What’s actually weird is borrowing millions of dollars every minute

Published 6:00 am Saturday, April 18, 2026

I have been called a lot of things for taking principled stands. “Weird” is the latest. Most Kentuckians would find it quite weird that a country could spend $2 trillion more than it takes in and call that governance. Our Founders would have found it weird that modern government would allow war to occur without the constitutional approval of Congress.

Ask any family in Bowling Green whether it’s strange to spend $2 trillion more than you bring in. Ask a farmer in Barren County, a small business owner in Morgantown, or a nurse in Scottsville. They balance their budgets because they have to. The federal government is the only institution in America that treats trillion-dollar deficits as normal and calls the people who object to it stubborn.

If anything is weird, it’s borrowing millions of dollars every minute.
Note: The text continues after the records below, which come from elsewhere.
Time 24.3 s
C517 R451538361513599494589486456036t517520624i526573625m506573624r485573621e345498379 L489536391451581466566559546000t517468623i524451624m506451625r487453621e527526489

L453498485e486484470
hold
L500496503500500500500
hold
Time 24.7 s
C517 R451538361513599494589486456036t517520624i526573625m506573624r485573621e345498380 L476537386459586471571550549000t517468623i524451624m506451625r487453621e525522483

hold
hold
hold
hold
A recent columnist says I should be a team player. I am. My team is the American taxpayer. And that team has been losing for decades while Washington ran up a $39 trillion tab. Both parties are responsible for this massive debt. The first Trump administration ran up about $8 trillion over four years and not surprisingly, the Biden administration ran a little over $8 trillion during his term.
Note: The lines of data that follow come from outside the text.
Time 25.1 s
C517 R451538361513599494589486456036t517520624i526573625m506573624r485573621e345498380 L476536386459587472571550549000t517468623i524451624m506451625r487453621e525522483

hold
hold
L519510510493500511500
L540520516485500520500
I’ve been quite honest with voters. Our national debt is the biggest threat to our national security. I fight big spenders in both parties every day in the Senate. I fight against deficit spending, on principle, regardless of which party is in charge. That is exactly the kind of thinking Congress needs more of, not less.

On the war powers question, the columnist gets the Constitution backwards. The Founders did not give the president unilateral authority to take the country to war. They gave that power to Congress. The only exception to Congress voting to initiate war is when we are under imminent attack.

Our Founders debated extensively over the war clause and concluded that the power should be exclusive to Congress not the President. They did it deliberately, having watched kings drag nations into conflict without the consent of the governed. James Madison wrote that the executive branch is the branch most prone to war. That is precisely why the Founders denied that power to the president alone.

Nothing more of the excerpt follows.